Photo/Illutration Shohei Ohtani appears in a new math textbook for elementary school students. (Yosuke Fukudome)

Shohei Ohtani, the Los Angeles Angels’ two-way superstar, appears in a new math textbook that elementary school fifth-graders in Japan will use in the school year that starts in April 2024.

“I sort of liked math when I was an elementary school student,” Ohtani says in a comment in the textbook. “It wasn’t that I did well on math tests, but I liked thinking.
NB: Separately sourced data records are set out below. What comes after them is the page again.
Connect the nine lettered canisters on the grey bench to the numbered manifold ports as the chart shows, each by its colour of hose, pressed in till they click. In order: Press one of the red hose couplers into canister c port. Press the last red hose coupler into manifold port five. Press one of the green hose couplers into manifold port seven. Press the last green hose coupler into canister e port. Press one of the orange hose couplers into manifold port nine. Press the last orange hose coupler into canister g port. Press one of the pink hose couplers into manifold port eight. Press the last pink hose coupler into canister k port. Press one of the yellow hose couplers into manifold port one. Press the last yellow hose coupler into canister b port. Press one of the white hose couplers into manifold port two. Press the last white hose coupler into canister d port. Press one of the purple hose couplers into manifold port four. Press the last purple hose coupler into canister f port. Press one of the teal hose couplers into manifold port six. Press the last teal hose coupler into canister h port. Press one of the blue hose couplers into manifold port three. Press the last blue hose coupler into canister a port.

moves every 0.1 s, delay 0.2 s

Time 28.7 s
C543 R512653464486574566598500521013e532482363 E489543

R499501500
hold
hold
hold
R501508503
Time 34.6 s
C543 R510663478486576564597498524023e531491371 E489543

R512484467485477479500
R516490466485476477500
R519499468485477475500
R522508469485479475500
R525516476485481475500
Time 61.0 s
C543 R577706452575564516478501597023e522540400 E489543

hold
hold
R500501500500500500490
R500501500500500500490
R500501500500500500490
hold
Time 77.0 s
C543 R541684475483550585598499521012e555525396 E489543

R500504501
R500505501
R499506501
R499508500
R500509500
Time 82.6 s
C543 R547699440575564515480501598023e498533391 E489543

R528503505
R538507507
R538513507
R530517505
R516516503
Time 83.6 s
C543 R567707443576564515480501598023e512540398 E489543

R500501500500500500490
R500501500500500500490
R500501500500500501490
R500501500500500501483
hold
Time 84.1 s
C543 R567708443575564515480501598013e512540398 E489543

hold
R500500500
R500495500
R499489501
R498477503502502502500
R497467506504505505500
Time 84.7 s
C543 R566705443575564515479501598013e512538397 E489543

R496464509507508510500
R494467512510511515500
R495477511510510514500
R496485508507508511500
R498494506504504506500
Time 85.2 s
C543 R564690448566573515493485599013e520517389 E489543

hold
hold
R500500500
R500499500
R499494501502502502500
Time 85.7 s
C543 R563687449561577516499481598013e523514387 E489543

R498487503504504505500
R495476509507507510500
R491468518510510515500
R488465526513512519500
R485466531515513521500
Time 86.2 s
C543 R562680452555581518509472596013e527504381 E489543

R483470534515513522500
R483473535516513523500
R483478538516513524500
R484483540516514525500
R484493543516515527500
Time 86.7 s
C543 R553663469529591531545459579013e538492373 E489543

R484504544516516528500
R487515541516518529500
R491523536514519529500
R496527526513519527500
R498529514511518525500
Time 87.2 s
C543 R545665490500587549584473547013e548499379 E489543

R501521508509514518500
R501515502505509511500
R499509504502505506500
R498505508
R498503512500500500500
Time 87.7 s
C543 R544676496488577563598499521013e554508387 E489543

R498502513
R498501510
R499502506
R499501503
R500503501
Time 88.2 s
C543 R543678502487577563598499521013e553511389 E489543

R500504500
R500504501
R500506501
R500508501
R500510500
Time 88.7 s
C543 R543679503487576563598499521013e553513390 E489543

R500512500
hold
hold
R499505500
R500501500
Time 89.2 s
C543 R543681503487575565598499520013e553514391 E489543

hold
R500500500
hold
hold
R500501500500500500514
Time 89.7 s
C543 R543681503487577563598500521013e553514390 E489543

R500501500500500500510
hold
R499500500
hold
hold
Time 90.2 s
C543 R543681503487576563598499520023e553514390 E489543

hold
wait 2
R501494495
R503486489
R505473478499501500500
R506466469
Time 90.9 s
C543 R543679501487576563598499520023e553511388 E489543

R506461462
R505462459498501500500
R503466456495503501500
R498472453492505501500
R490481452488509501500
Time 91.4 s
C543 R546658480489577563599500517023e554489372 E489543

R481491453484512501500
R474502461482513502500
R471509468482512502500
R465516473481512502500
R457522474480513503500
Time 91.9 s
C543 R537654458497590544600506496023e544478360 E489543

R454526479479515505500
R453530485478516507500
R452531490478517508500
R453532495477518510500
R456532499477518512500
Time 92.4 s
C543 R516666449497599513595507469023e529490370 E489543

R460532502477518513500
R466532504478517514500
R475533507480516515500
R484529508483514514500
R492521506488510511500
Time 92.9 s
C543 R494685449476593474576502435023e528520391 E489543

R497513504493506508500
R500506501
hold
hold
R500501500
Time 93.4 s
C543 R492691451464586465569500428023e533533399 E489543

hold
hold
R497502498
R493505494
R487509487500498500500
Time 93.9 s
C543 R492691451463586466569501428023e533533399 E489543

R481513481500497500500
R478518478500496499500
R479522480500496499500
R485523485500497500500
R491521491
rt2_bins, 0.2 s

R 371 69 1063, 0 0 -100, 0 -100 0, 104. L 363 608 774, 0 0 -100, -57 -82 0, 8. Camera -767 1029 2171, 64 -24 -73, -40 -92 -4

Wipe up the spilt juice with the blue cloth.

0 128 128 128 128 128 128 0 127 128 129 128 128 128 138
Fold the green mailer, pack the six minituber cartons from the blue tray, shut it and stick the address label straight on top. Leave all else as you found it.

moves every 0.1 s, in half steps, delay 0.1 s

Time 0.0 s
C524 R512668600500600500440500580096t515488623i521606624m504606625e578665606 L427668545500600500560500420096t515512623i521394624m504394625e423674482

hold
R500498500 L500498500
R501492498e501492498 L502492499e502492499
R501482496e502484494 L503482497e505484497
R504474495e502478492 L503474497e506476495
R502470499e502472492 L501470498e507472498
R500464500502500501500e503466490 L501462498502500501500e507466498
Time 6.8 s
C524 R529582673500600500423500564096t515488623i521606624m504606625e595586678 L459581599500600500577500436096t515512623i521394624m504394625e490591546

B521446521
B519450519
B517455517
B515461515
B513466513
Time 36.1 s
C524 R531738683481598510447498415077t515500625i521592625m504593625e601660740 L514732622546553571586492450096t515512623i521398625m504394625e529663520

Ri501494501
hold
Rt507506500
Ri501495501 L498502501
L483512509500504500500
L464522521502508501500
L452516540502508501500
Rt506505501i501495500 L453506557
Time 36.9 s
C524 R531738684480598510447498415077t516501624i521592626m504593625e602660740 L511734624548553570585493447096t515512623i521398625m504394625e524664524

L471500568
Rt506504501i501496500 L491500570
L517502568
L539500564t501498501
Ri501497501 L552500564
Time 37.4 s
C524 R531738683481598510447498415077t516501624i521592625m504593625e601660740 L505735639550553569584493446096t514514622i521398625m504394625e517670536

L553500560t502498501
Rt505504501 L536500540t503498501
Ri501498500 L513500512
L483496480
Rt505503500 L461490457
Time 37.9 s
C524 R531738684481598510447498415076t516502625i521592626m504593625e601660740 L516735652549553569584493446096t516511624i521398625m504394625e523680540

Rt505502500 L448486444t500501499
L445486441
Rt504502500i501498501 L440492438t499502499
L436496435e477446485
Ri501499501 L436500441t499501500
And I often use math as a baseball player.”

For example, Ohtani said he often “translates his hitting stance into a simple triangle shape and thinks about how to shift his weight.”

A representative of the textbook’s publisher, Tokyo Shoseki Co., said this is the first time the company has featured a celebrity’s quote in a math textbook.

The company hopes that Ohtani’s words “will help children find the meaning of learning math,” the representative said.

The education ministry released the results of this year’s textbook screening on March 28.

A total of 149 textbooks on 11 subjects were submitted for screening, and the ministry said all of them passed the screening process.

Under the central government’s school concept called GIGA (Global and Innovation Gateway for All), students at almost all public elementary schools will have a terminal device, such as an iPad, provided by their school.

All 149 textbooks will come with QR-codes so that students can view the learning materials on their devices.

In the previous screening for elementary school textbooks, which was conducted in the 2018 school year, 164 textbooks passed the screening.

Of the 164, nine textbooks did not come with QR-codes.

(This article was compiled from reports by Rika Yuminaga and Norihiko Kuwabara.)